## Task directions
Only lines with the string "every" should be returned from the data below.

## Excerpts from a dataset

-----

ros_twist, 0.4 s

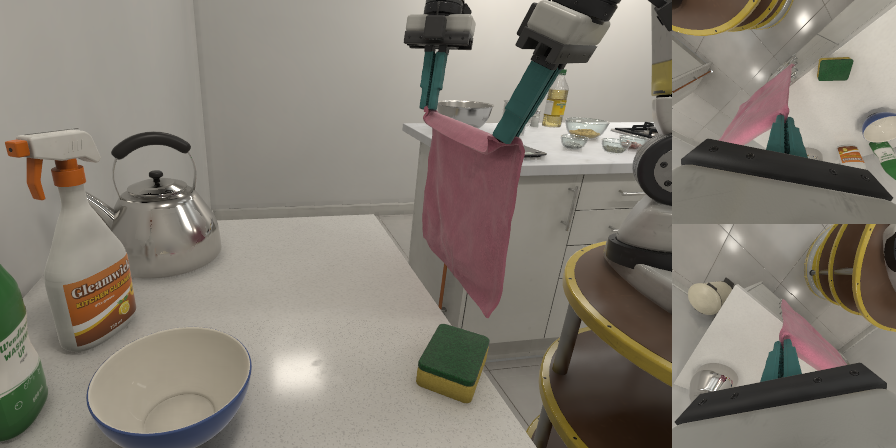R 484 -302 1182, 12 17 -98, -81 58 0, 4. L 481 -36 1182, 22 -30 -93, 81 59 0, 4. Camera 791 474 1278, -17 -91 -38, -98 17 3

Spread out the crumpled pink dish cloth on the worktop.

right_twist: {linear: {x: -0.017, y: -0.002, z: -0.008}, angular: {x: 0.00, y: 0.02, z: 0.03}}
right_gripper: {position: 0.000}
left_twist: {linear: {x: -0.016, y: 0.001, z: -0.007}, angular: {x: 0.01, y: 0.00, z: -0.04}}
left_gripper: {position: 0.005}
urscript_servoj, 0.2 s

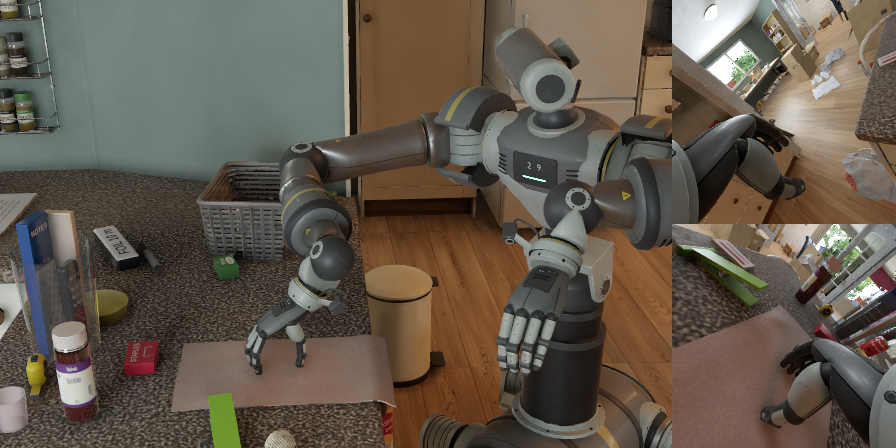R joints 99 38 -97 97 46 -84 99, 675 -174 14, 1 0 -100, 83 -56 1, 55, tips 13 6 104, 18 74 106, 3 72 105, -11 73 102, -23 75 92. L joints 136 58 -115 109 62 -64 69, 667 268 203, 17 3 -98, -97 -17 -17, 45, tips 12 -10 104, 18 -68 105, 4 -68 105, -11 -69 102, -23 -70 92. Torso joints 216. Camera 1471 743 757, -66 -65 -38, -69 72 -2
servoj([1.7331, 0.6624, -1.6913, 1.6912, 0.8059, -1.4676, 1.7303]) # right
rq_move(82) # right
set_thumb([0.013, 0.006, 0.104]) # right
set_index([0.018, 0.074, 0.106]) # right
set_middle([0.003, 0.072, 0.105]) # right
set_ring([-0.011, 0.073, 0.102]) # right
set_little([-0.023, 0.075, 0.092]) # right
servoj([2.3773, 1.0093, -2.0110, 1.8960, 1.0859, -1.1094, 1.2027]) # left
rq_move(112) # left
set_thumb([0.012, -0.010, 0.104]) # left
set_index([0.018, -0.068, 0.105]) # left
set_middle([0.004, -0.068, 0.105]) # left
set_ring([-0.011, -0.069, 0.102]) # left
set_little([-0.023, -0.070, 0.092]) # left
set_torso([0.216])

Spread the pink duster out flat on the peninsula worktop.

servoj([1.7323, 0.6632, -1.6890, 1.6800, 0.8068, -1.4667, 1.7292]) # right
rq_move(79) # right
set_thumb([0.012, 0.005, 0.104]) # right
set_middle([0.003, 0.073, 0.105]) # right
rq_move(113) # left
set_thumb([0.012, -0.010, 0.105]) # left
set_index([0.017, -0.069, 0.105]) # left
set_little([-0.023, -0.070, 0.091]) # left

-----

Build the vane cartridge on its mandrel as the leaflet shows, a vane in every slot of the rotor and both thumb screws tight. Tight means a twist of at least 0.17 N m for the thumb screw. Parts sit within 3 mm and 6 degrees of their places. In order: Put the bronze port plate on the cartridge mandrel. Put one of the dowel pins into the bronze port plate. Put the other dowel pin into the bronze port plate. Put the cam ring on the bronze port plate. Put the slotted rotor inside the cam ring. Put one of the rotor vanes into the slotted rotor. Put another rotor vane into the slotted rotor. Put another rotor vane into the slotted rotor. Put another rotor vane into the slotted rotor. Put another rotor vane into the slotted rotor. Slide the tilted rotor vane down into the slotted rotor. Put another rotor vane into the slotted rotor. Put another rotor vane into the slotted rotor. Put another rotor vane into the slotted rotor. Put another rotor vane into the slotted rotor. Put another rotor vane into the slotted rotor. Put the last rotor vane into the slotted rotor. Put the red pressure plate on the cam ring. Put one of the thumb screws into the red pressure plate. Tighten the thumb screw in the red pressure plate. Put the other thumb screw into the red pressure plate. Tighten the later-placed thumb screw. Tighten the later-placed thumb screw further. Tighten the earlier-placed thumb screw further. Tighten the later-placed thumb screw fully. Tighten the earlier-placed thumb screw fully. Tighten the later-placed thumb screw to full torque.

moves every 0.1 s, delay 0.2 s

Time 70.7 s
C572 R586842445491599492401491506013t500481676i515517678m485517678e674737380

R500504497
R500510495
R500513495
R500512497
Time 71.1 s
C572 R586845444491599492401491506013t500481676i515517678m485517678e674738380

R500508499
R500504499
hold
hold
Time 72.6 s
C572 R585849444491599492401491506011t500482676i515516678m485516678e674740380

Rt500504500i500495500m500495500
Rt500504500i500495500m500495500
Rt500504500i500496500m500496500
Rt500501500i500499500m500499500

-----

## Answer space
Build the vane cartridge on its mandrel as the leaflet shows, a vane in every slot of the rotor and both thumb screws tight. Tight means a twist of at least 0.17 N m for the thumb screw. Parts sit within 3 mm and 6 degrees of their places. In order: Put the bronze port plate on the cartridge mandrel. Put one of the dowel pins into the bronze port plate. Put the other dowel pin into the bronze port plate. Put the cam ring on the bronze port plate. Put the slotted rotor inside the cam ring. Put one of the rotor vanes into the slotted rotor. Put another rotor vane into the slotted rotor. Put another rotor vane into the slotted rotor. Put another rotor vane into the slotted rotor. Put another rotor vane into the slotted rotor. Slide the tilted rotor vane down into the slotted rotor. Put another rotor vane into the slotted rotor. Put another rotor vane into the slotted rotor. Put another rotor vane into the slotted rotor. Put another rotor vane into the slotted rotor. Put another rotor vane into the slotted rotor. Put the last rotor vane into the slotted rotor. Put the red pressure plate on the cam ring. Put one of the thumb screws into the red pressure plate. Tighten the thumb screw in the red pressure plate. Put the other thumb screw into the red pressure plate. Tighten the later-placed thumb screw. Tighten the later-placed thumb screw further. Tighten the earlier-placed thumb screw further. Tighten the later-placed thumb screw fully. Tighten the earlier-placed thumb screw fully. Tighten the later-placed thumb screw to full torque.
moves every 0.1 s, delay 0.2 s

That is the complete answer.